Nonobstant les modifications ultérieures apportées au régime de retrait des actes administratifs, la décision Dame Cachet a fondé le droit applicable en matière de décisions créatrices de droit, en conciliant la nécessité de permettre à l'administration de retirer une décision dont elle s’aperçoit qu’elle est illégale et le souci d'assurer la sécurité juridique des décisions individuelles.

Évolution du délai de retrait d’une décision individuelle illégale créatrice de droits

Par une décision d’Assemblée du 6 mai 1966 Ville de Bagneux (p 303), le Conseil d’État avait jugé que si l’acte illégal n'était pas publié mais seulement notifié à l’intéressé, ce qui est fréquent pour les décisions individuelles, le délai de recours contentieux ne pouvait courir à l’égard de tiers de sorte que l'acte, qui n’était pas devenu définitif, pouvait être retiré à tout moment.
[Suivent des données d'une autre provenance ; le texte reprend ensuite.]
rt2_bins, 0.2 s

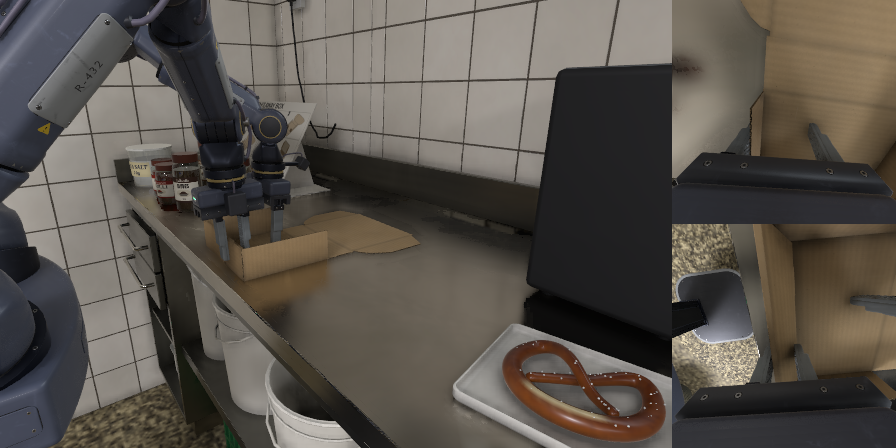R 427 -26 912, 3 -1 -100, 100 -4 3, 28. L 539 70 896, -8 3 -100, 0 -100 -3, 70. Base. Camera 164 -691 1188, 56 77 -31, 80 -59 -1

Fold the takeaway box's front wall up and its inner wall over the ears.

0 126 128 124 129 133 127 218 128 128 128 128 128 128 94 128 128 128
Cette jurisprudence pouvait sembler introduire un facteur d’instabilité des décisions individuelles, susceptibles d’être retirées plusieurs années après leur édiction.

 

Aussi le Conseil d’État en a-t-il d’abord restreint l’application aux seules décisions expresses (Sect. 14 novembre 1969, E..., n°74930 p 498) et a-t-il par la suite jugé que l’administration ne pouvait se fonder, pour retirer une décision illégale plus de deux mois après sa notification à l’intéressé, sur la circonstance que l’acte avait été irrégulièrement notifié et qu’il pouvait par conséquent encore faire l'objet d'un recours de l’intéressé en vertu des dispositions du décret du 28 novembre 1983 (Ass., 24 octobre 1997, Mme de L..., n° 123950, p. 371).

 

La jurisprudence Ville de Bagneux a été abandonnée par la décision d’Assemblée Ternon du 26 octobre 2001, par laquelle le Conseil d’État a jugé que l’administration dispose d’un délai maximal de quatre mois à compter de l’édiction d’un acte individuel créateur de droits entaché d’illégalité pour le retirer, que le délai de recours ait ou non couru à l'égard des tiers et que l'acte soit ou non devenu définitif à l'égard de ceux-ci.